Когда-то писала Евдокия подобные письма другому своему «лапушке»: «Государю моему, радости, царю Петру Алексеевичу. Здравствуй, свет мой, лапушка, на множество лет! Просим милости: пожалуй, государь, буди к нам не замешкав. А я при милости матушкиной жива. Женишка твоя Дунька челом бьет».
Было так, было…
Степан не появлялся и на ее письма не отвечал, а она жаловалась все более и более горько: «Как же я не умерла! Как же ты не зароешь меня своими руками в могилу!.. Пришли мне, о мое сердце, камзол, который ты любишь носить, пусть он согреет меня. Пришли мне кусочек хлеба, от которого ты откусишь.
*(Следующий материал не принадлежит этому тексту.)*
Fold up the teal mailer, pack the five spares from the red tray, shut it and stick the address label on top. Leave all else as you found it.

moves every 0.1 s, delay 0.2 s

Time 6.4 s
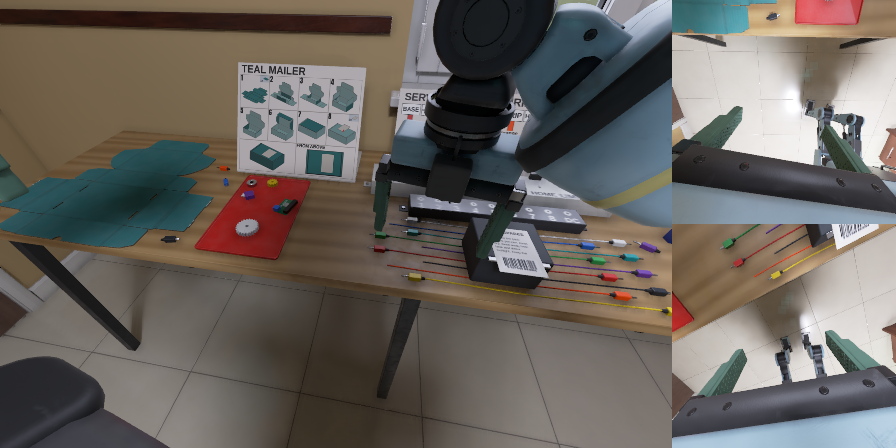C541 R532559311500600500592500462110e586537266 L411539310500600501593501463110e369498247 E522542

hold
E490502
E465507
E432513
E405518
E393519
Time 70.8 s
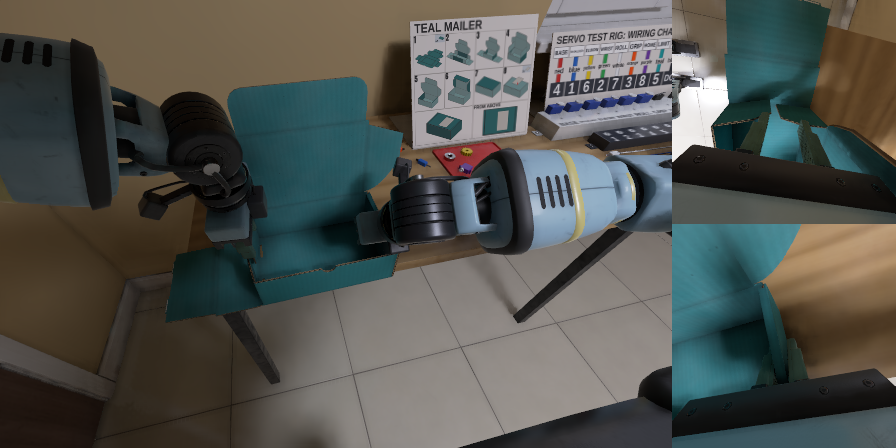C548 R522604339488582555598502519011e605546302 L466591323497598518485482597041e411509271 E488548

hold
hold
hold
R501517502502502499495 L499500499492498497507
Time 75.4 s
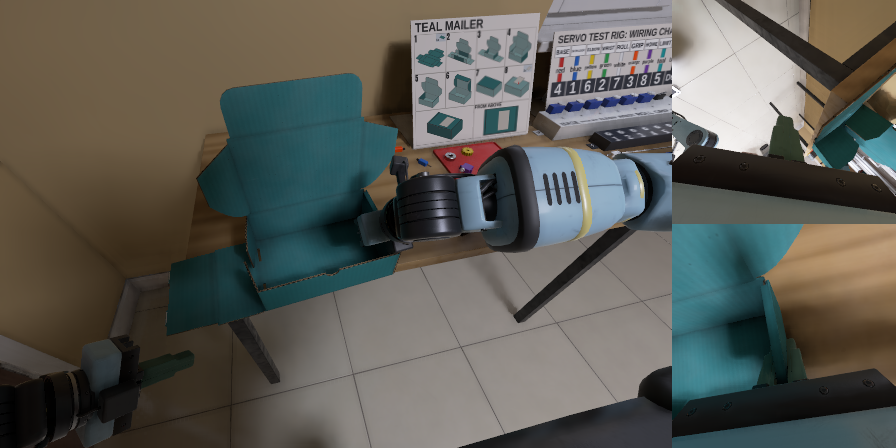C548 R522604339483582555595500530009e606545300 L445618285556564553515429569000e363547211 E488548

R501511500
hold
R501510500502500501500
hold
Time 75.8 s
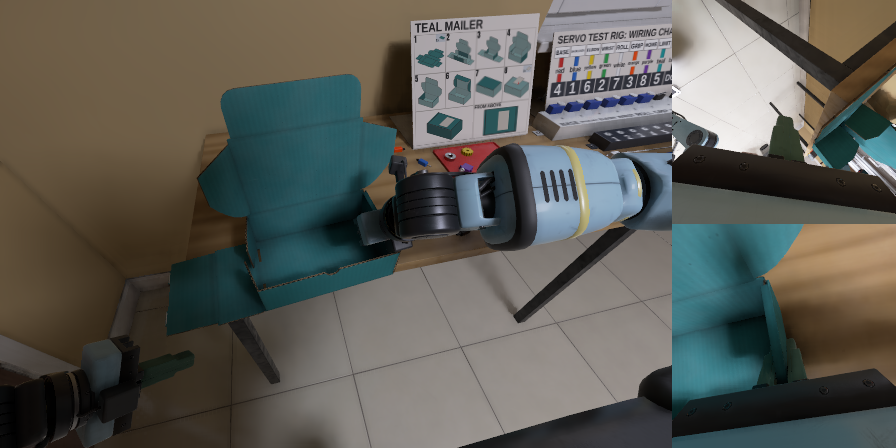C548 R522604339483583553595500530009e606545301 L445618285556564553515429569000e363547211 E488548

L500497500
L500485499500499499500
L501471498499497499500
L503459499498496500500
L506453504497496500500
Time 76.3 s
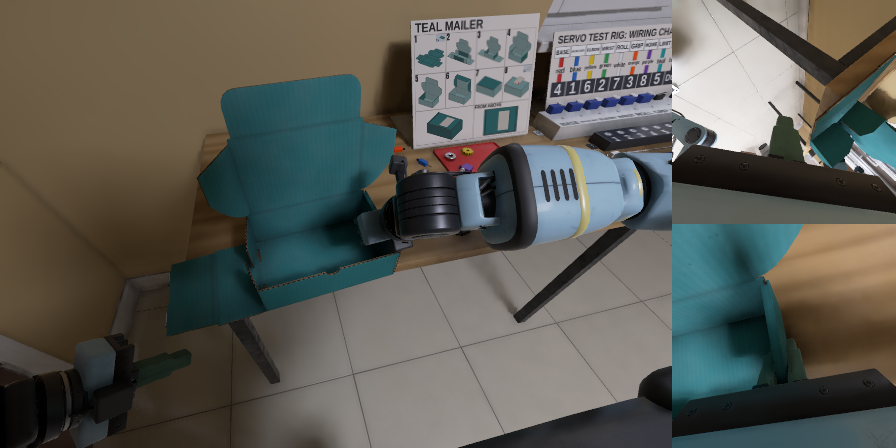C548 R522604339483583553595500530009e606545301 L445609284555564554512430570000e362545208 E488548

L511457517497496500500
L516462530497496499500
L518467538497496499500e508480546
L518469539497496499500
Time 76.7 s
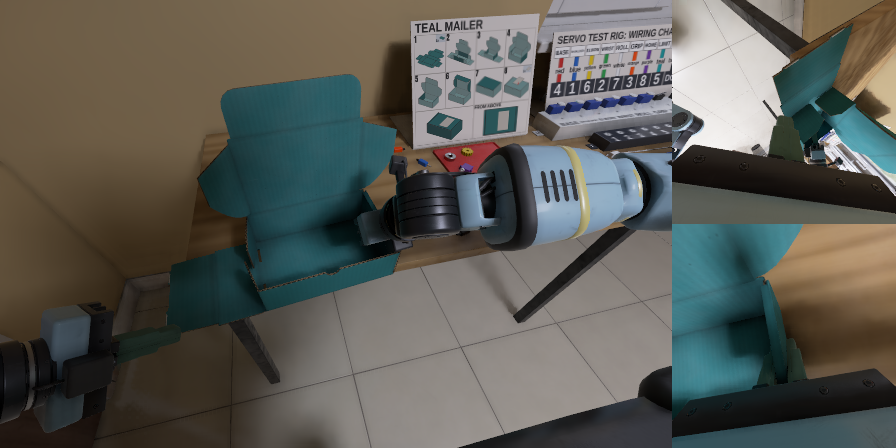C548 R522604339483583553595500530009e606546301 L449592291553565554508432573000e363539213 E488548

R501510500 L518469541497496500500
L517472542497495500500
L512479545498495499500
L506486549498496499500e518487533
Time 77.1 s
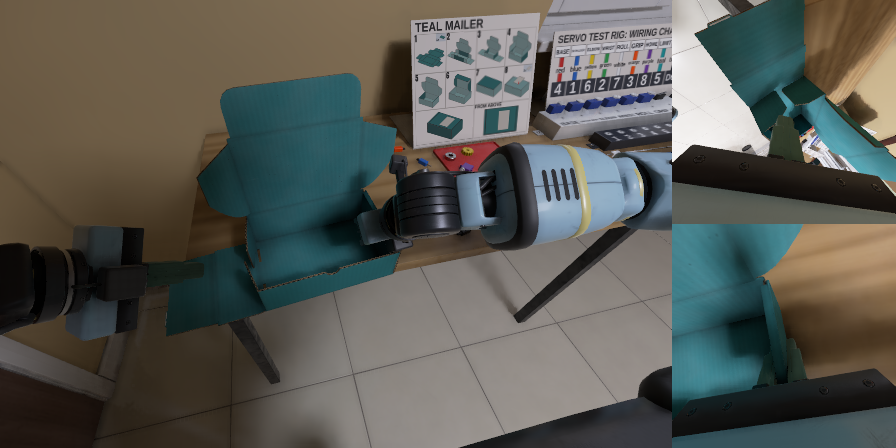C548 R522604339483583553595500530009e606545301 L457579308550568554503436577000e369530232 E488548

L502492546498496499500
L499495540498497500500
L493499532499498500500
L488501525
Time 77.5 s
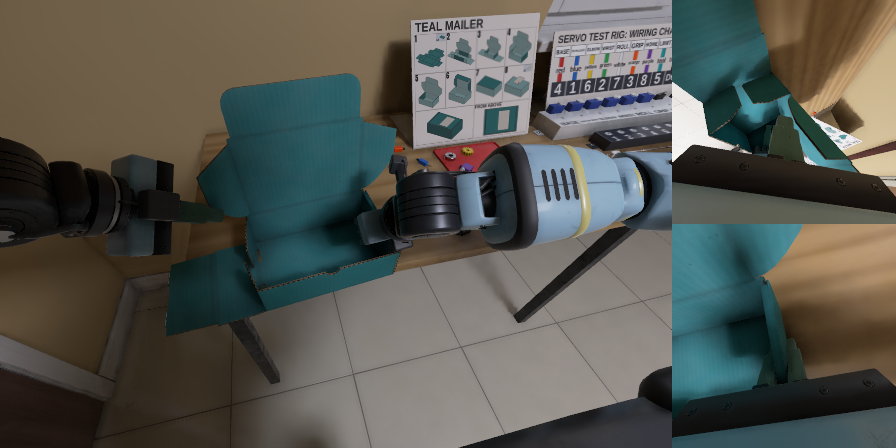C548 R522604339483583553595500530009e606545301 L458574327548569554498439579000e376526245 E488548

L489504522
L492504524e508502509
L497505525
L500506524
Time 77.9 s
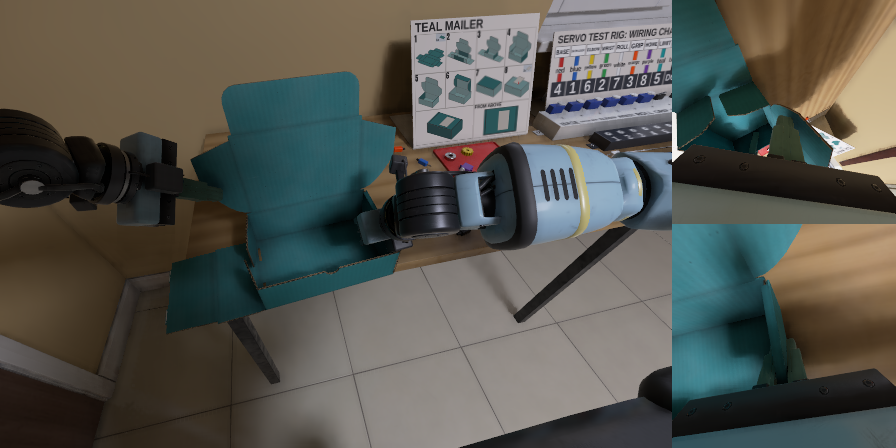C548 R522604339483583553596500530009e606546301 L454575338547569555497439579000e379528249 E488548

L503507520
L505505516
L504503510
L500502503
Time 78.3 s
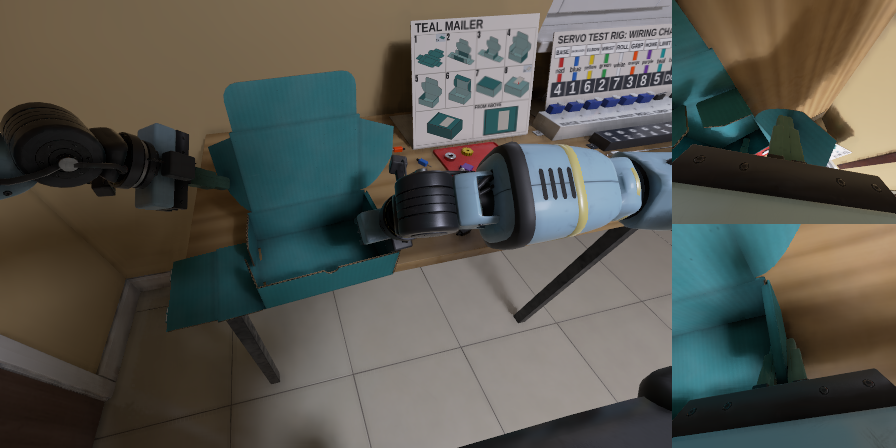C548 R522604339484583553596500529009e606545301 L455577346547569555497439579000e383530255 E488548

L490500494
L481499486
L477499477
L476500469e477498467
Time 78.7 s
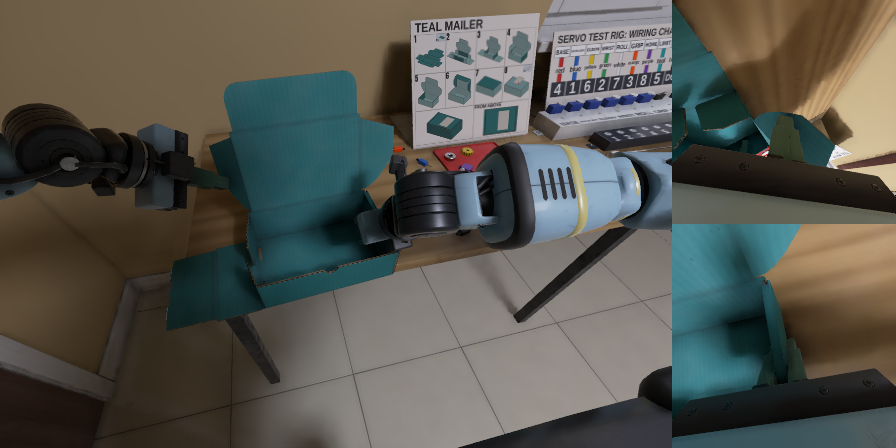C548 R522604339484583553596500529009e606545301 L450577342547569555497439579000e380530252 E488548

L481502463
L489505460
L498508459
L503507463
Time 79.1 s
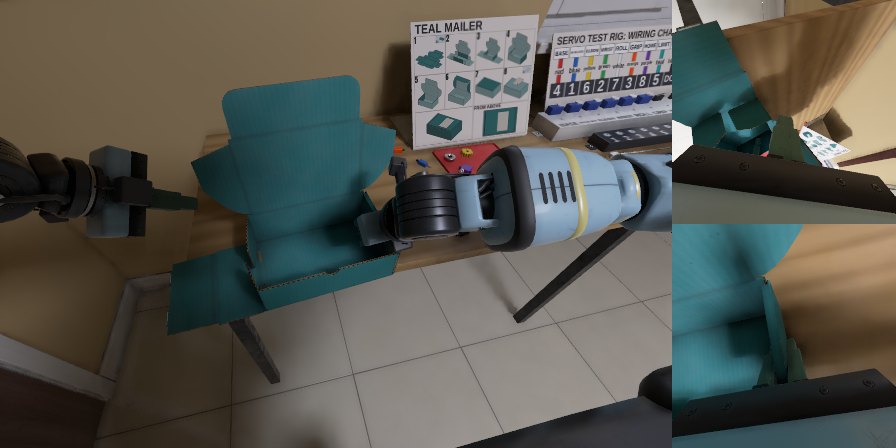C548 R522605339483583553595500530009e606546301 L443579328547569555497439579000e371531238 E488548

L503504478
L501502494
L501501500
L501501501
Почему ты меня покинул? Чем я могла тебя обидеть, что ты бросаешь меня, сироту несчастную?.. Разве я была в чем повинна, я сама не знаю, в чем. Лучше бы ты меня побил, лучше бы наказал меня, я не знаю как, за вину, которой я не знаю… Ради бога, не покидай меня. Приезжай сюда, пожалей меня…»
Девять таких писем скопилось в следственном деле. Писаны они были не рукою Евдокии, она наговаривала их своей наперснице монахине-грамотнице Капитолине, которая, стараясь разжалобить «изменщика», добавляла еще от себя о страданиях матушки государыни. И когда Капитолина прочитывала написанное письмо вслух, то обе они плакали от жалостных слов.
Глебов на каждом полученном листке делал свою пометку: «письмо царицы Евдокии».
Ее переписка с возлюбленным могла подтвердить их полную непричастность к каким-либо заговорам, – кроме любви, в письмах ничего не говорилось. Правда, Евдокия легко поддалась желанию снова надеть мирское платье вместо монашеского, поддалась мечтам, витавшим среди окружавших ее людей, о возврате в близком или отдаленном будущем к былой царственной жизни, но в письмах это не отражалось и не шло дальше потайных, несбыточных надежд.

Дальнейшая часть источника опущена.